In this article, I would like to show you how to prepare the script that will back up your important files to the cloud storage using a tool called restic. Even though the article is specific for macOS and Backblaze B2, you can use some techniques for creating a similar script for Linux systems.
I’m not going to give you a ready-to-use script or working solution. I know nothing about your needs, your files, limitations of your network, budget, and other things that could have an impact on the backup workflow. You should always adjust the tools and the workflow to your needs.
Instead, I’ll show you my process of building the backup script that works for me. I use a word process, because it’s not a single task. Trying to build something perfect first off will lead to a product with unnecessary features. Start with the minimal script and change when you notice that you need something more.
In this article, I’m going to use some tools and services and I assume, that you have basic knowledge of them. If not, don’t worry. I’ll describe how to use them in the context of creating the backup script. If you want to know more, please check the documentation of these tools.
- Restic – a command-line tool for creating backups and restoring files.
- Backblaze B2 – Cloud storage (you can use a different provider).
- launchd – macOS’s system service management (you can use cron).
- macOS keychain – secure way to store secrets.
- Bash – I’m going to write the script in bash.
Before you start, I recommend you to clean up the disk a little bit by separating stuff you care from the clutter you don’t need. Are you need to backup your entire disk? Do you want to pay for storing all these downloaded stuff?
Keep files you want to backup and non-important files separate.
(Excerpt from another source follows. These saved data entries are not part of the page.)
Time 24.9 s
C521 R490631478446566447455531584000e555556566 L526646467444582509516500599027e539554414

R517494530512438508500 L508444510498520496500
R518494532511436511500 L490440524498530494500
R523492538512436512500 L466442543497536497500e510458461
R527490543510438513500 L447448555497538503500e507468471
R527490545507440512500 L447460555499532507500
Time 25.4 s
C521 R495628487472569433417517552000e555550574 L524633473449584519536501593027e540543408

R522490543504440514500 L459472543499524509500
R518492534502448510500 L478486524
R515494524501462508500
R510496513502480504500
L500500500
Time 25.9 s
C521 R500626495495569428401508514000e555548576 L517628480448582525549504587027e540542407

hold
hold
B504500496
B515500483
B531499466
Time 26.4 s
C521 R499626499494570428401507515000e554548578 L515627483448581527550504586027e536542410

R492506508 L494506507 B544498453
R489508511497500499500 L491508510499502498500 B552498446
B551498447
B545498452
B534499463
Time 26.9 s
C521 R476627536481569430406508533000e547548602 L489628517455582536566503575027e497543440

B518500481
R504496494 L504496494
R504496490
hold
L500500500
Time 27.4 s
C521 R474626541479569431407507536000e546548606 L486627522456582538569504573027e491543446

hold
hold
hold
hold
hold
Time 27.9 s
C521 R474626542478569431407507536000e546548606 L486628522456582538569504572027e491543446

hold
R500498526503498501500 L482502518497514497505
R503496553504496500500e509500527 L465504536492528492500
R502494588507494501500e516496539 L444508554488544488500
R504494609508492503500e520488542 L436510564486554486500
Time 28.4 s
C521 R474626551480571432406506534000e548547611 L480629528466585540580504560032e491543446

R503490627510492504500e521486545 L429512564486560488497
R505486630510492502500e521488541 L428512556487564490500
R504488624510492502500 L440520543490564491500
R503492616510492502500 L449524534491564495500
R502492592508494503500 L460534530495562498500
Maintaining a good and solid file structure may help you also during restoring files from snapshots. If you have a dedicated place on the disk for stuff you care, you’ll never have a problem with finding the file you lost or need.
Thanks to restic and your perseverance to organize files, you’ll add extra dimension of your disk – time. It means you are not limited to browse files only within directories, but also in different moments in time.
First, you need to install restic. In macOS, the easiest way to do is to using homebrew.
> brew install restic
After installation, you can run the program to see available commands.
> restic restic is a backup program which allows saving multiple revisions of files and directories in an encrypted repository stored on different backends. Usage: restic [command] Available Commands: backup Create a new backup of files and/or directories cache Operate on local cache directories cat Print internal objects to stdout ...
This step depends on where you want to store your repository. I use the Backblaze B2 service, but you may use different storage. Here is a full list of supported storage providers.
Create a new private bucket called e.g.
restic-backup-2019. Then, In the App Keys section, add a new application key called e.g.
macos-restic-backup with read and write access to this newly created bucket.
Restic reads Backblaze credentials from environment variables. Let’s export them:
> export B2_ACCOUNT_ID=<keyID visible on app keys page> > export B2_ACCOUNT_KEY=<applicationKey displayed after app key generation>
Now, you can initialize the new repository using
restic init command.
> restic init -r b2:restic-backup-2019:backup enter password for new backend: enter password again:
-r flag stands from repository. The prefix (b2) points to the provider, whereas suffix is a path to the repository within the bucket (/backup).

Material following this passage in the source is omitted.